The final story, “Lost in the Desert,” is set in December 2005. Ismael’s brother Marcos is killed in action. I had family serving in the Army; each morning and night was tainted with the fear there would be a call they were KIA. As I read on, an exchange between Ismael and Pilar opened the floodgates: 

“Mamá, I wrote a story. It’s about our family, Mamá. A family from Ysleta.” 

“A story? Mayello, I have always been proud of you, you know that … I don’t…understand many of the English words you use” (227). 

I wondered how many times Troncoso had this conversation with his mother—it was one I’d had nearly word for word with my mother. She’s proud of me and has always encouraged my writing. I mean, she said she knew I’d be an author at just three years old. That wasn’t just a mother’s wish, but real intuition into who I was. She would read my stories and compliment me on how well I wrote, but as I got older and my vocabulary expanded, she admitted it was difficult to read sometimes because I was using such sesquipedalian language. (Sorry Mom.

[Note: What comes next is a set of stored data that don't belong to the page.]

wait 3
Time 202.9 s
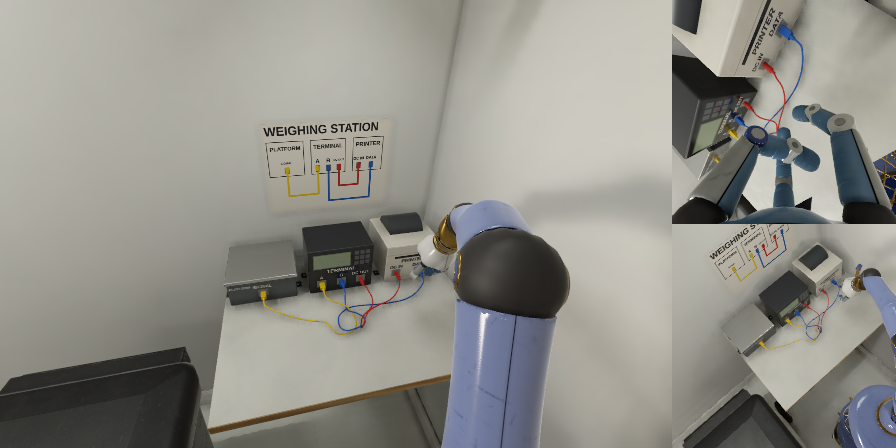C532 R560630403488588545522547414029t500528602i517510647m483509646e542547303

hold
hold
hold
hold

I promise I’ll explain that word when I get home for Christmas!) My father had nicknamed me “Webster,” after the dictionary; he would ask me to explain a word he encountered in news articles for him. It made me miss them terribly, and I can only hug one of them these days. 

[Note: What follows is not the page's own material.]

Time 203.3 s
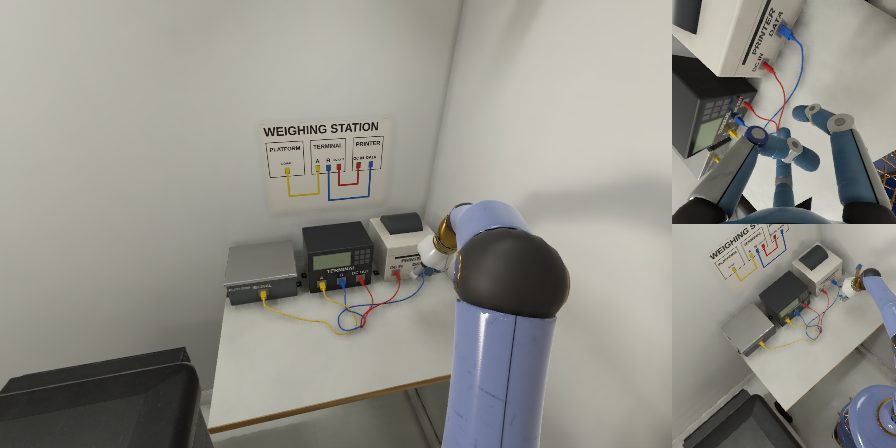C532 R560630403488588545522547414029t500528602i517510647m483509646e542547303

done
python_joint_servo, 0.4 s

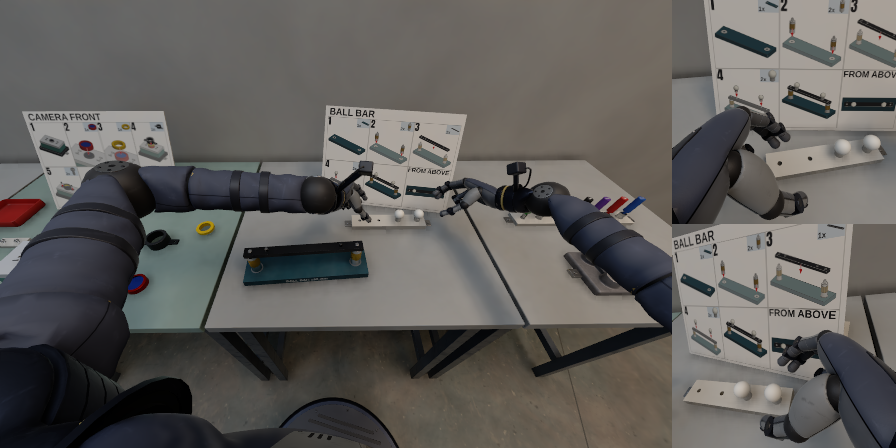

I bought a train ticket home for Christmas soon after, and I’m excited to ride down those roads once more. I’ll tell my mom about what I’m writing, and she’ll nod and praise me. I won’t get too far into it, so she doesn’t feel like she’s failing to understand me. 

I wonder how much I’ll miss San Marcos while I’m back “home,” no longer surrounded by the peace and quiet of my apartment complex, or wishing I could take a nap in the middle of the day with no one interrupting me to see what I’m doing or if I’m busy, or waiting to get back so I can cook whatever I feel like, rather than remembering I have to cater to the tastes of my mother and brother too. 

And maybe I’ll realize this place is a little bit home, too.